Thats what success can do to a person...you get a tatse of it and you think youre good forever...same thing happened to me, ... like how do i top what i just did? I havent been able to top my old stuff in years man....i dont know about you but its hard for me. As for quitting i dont think i ever will, ... ive never been a quitter, i think i get better as i get older.
Good luck to you though.

I beleive in visualization though, if you can see doing something you probably can, and for me to type out stuff like this is kind of against my cause so, take this with a grain if salt. I type stuff on here but it dont nessecarily mean i mean it.
 
Yep that's it...he made all the beats in the video. Was an interesting way to get his ish out there.
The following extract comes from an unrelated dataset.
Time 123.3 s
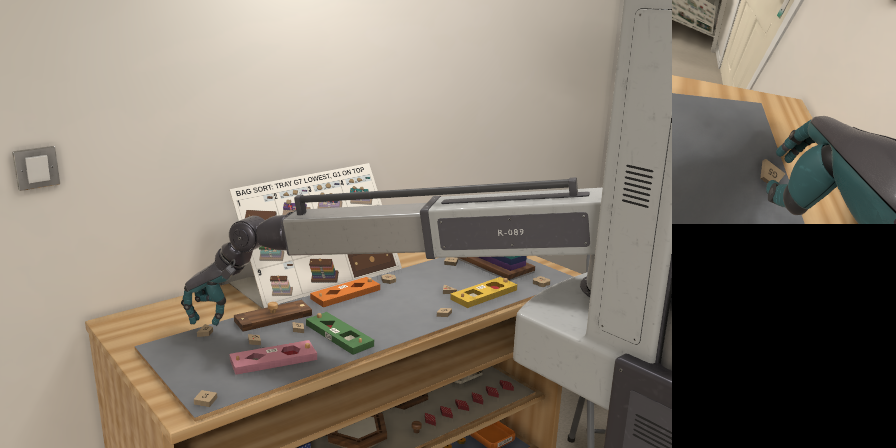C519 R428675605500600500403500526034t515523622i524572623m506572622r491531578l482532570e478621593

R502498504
His name is Duane Perera. He and his friend formed a production duo called Ansane. I think they are based out of Canada.

Duane has whole Youtube channel with thoae travel videos. They are cool to watch. I would definitely love to travel like that before I get old.
 
i don't feel like producing at all so i'm kinda taking a break and just playing guitar and jamming, sometimes you need to get away from this shit
 

Never gave or will give up. Just give less of a fuuck about it than I used to.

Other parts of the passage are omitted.